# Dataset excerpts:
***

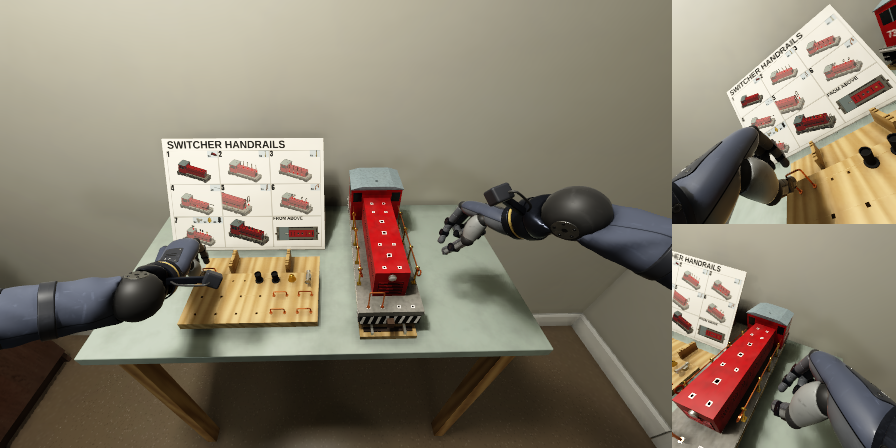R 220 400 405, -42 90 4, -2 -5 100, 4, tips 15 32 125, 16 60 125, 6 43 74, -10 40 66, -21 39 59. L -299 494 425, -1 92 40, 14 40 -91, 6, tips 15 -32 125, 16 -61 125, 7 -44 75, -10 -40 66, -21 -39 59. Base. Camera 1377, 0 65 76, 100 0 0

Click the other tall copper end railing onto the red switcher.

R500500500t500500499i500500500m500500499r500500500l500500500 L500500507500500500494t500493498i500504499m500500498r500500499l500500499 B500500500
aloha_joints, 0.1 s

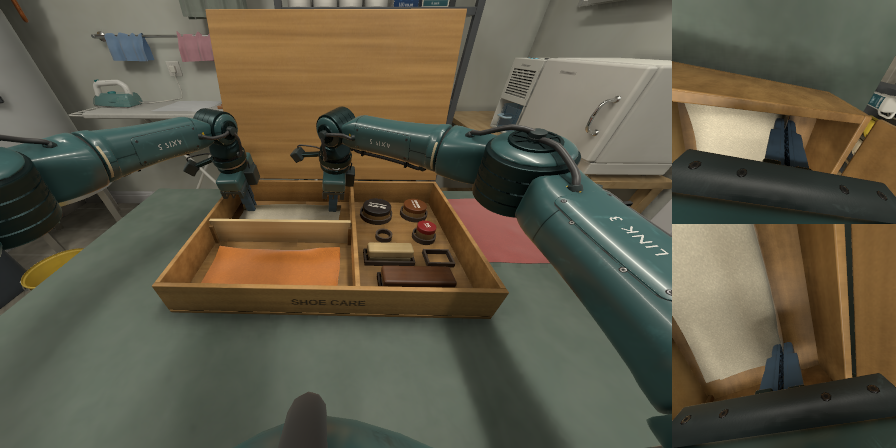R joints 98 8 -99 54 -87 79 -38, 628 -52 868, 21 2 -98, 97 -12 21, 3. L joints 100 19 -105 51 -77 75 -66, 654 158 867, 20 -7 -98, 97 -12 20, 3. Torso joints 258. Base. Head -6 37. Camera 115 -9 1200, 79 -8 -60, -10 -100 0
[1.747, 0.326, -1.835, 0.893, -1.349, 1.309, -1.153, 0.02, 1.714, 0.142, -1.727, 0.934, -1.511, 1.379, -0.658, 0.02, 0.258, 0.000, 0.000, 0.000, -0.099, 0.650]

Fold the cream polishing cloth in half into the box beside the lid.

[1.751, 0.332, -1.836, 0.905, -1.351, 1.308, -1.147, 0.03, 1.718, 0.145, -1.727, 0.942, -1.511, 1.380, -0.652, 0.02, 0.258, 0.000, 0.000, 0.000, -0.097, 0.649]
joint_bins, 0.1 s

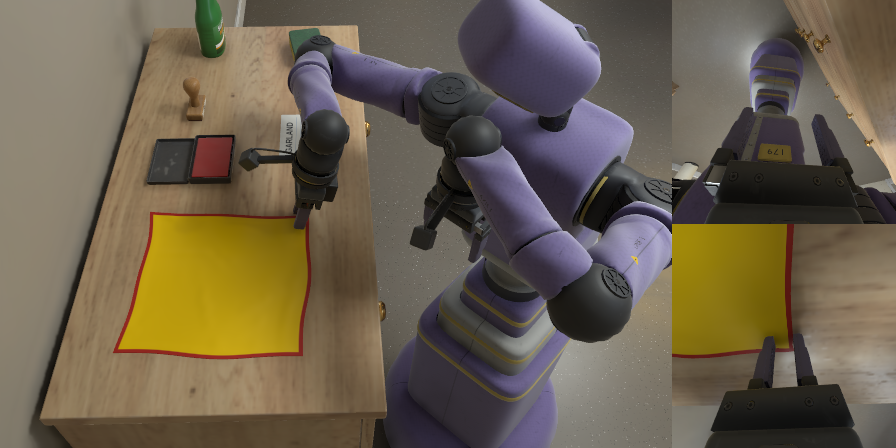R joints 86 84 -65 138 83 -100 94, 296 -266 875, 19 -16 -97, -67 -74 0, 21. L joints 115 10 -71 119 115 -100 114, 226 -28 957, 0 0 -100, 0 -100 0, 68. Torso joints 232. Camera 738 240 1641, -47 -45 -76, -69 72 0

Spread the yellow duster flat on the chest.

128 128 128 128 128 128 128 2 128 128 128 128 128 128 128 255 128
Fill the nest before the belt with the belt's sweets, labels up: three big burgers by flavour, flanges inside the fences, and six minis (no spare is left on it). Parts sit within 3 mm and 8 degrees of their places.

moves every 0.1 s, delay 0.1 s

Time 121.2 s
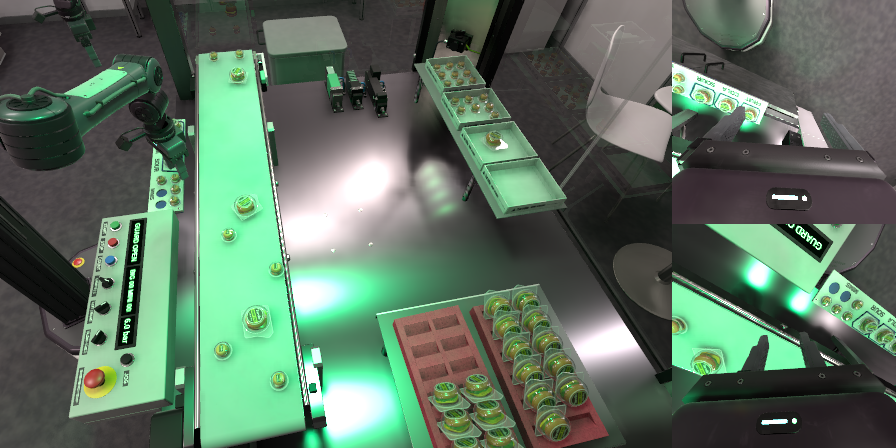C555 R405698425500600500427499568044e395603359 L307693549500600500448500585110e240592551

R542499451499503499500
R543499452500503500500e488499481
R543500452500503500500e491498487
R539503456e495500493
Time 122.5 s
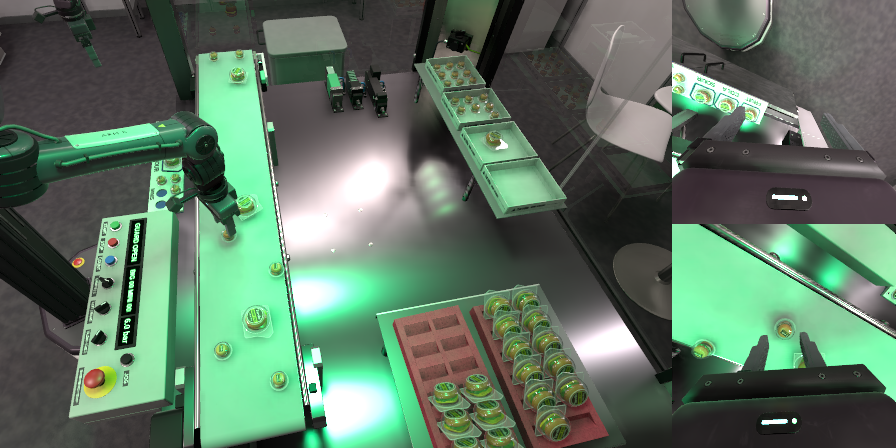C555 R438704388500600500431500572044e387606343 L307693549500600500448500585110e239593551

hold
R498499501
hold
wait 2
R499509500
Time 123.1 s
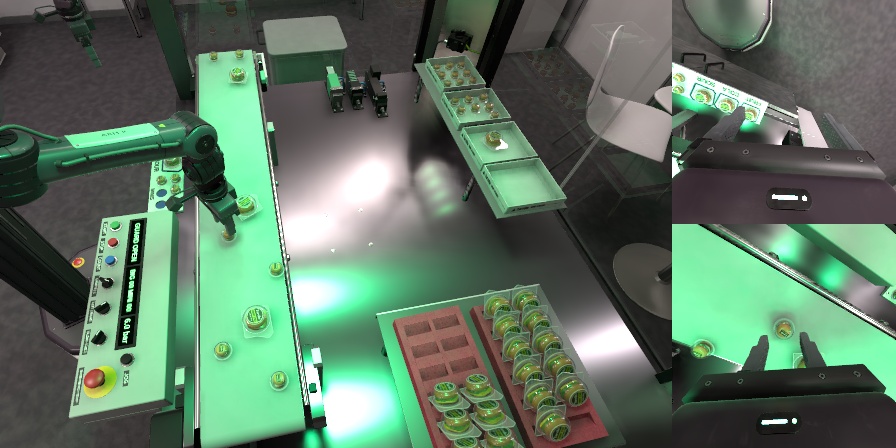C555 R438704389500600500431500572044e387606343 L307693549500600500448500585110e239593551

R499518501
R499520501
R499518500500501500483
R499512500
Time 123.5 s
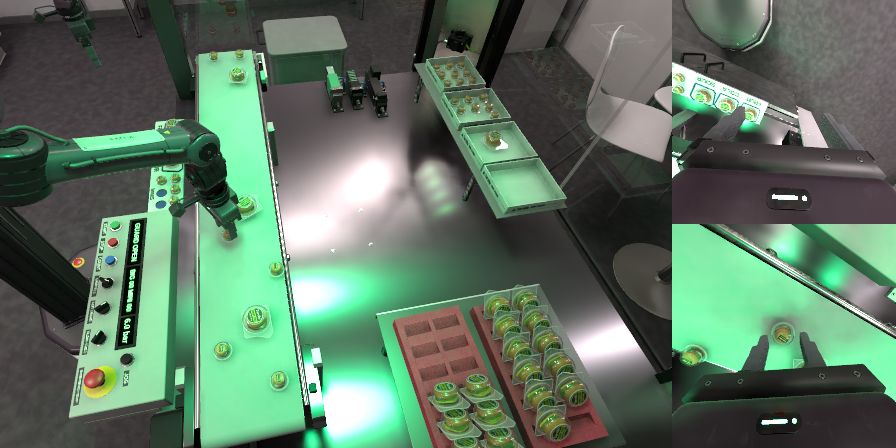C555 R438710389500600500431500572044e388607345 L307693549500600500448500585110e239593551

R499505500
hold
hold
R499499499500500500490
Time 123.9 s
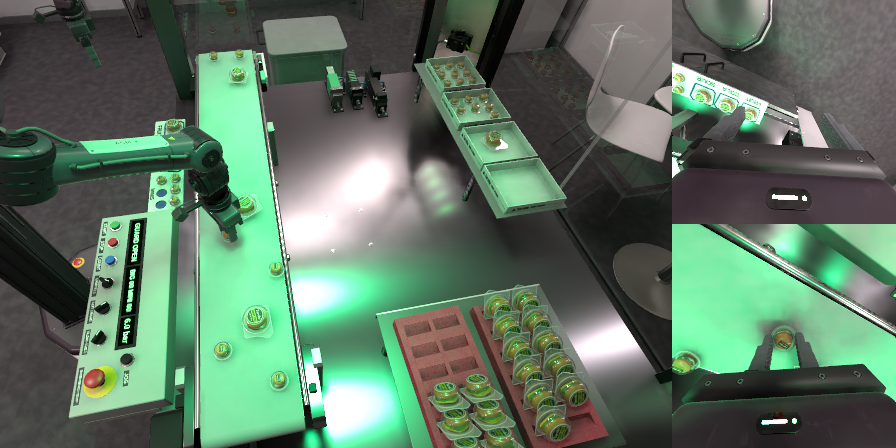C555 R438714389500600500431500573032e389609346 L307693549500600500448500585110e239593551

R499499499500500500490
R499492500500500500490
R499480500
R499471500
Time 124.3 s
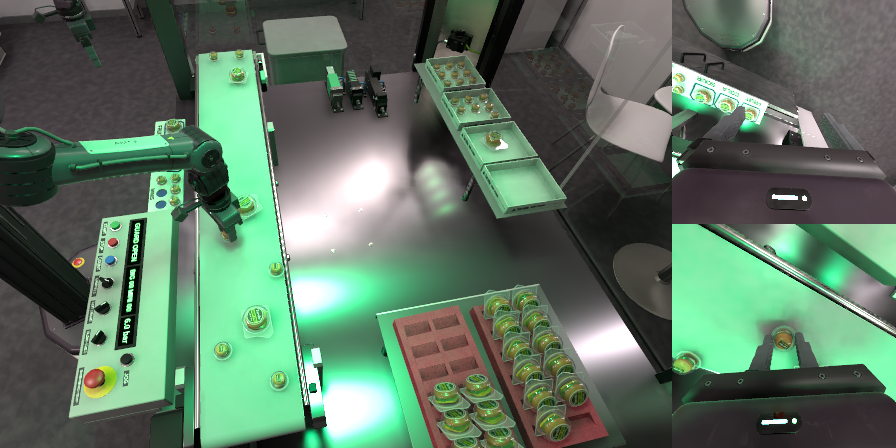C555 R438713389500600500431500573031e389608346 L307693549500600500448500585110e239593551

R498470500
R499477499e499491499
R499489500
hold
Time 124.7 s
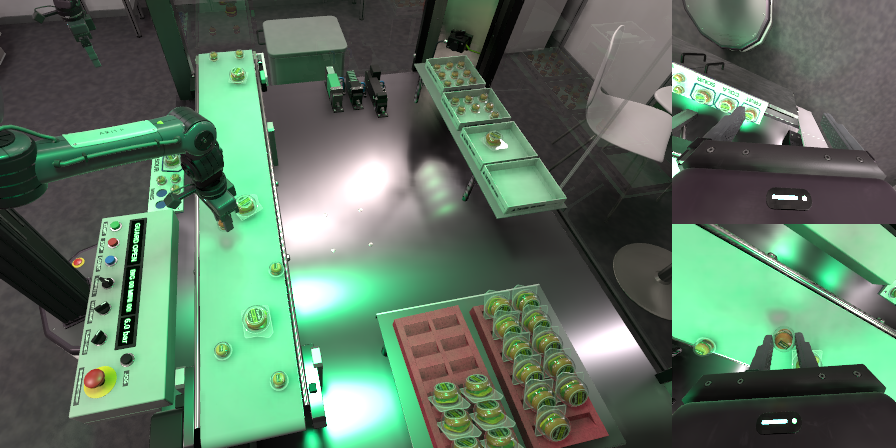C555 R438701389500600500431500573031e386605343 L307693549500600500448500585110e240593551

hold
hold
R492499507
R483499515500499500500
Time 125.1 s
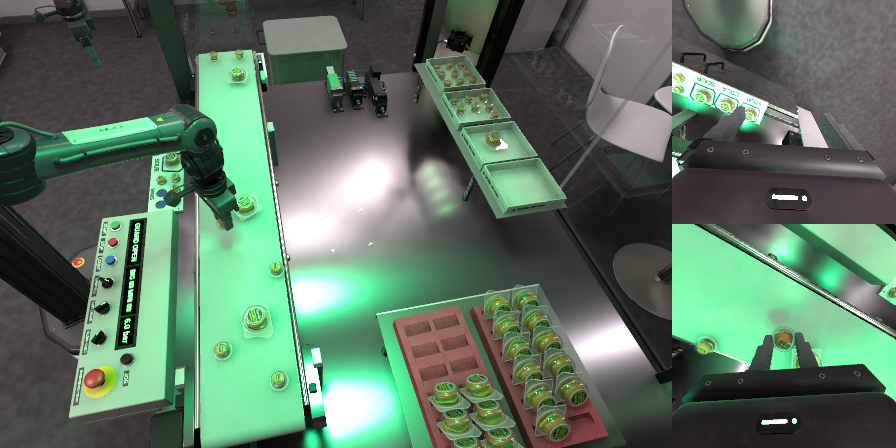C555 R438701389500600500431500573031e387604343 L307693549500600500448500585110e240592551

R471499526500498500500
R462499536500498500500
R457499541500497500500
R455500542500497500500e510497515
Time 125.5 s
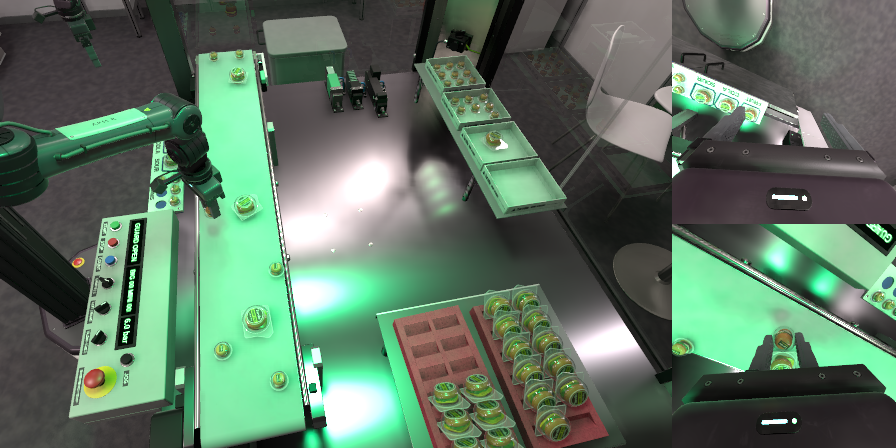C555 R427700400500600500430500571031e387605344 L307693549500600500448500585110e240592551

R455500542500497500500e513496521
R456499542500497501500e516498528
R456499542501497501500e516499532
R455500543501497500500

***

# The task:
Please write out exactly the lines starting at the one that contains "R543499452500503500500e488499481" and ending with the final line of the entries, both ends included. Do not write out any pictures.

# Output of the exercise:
R543499452500503500500e488499481
R543500452500503500500e491498487
R539503456e495500493
Time 122.5 s
C555 R438704388500600500431500572044e387606343 L307693549500600500448500585110e239593551

hold
R498499501
hold
wait 2
R499509500
Time 123.1 s
C555 R438704389500600500431500572044e387606343 L307693549500600500448500585110e239593551

R499518501
R499520501
R499518500500501500483
R499512500
Time 123.5 s
C555 R438710389500600500431500572044e388607345 L307693549500600500448500585110e239593551

R499505500
hold
hold
R499499499500500500490
Time 123.9 s
C555 R438714389500600500431500573032e389609346 L307693549500600500448500585110e239593551

R499499499500500500490
R499492500500500500490
R499480500
R499471500
Time 124.3 s
C555 R438713389500600500431500573031e389608346 L307693549500600500448500585110e239593551

R498470500
R499477499e499491499
R499489500
hold
Time 124.7 s
C555 R438701389500600500431500573031e386605343 L307693549500600500448500585110e240593551

hold
hold
R492499507
R483499515500499500500
Time 125.1 s
C555 R438701389500600500431500573031e387604343 L307693549500600500448500585110e240592551

R471499526500498500500
R462499536500498500500
R457499541500497500500
R455500542500497500500e510497515
Time 125.5 s
C555 R427700400500600500430500571031e387605344 L307693549500600500448500585110e240592551

R455500542500497500500e513496521
R456499542500497501500e516498528
R456499542501497501500e516499532
R455500543501497500500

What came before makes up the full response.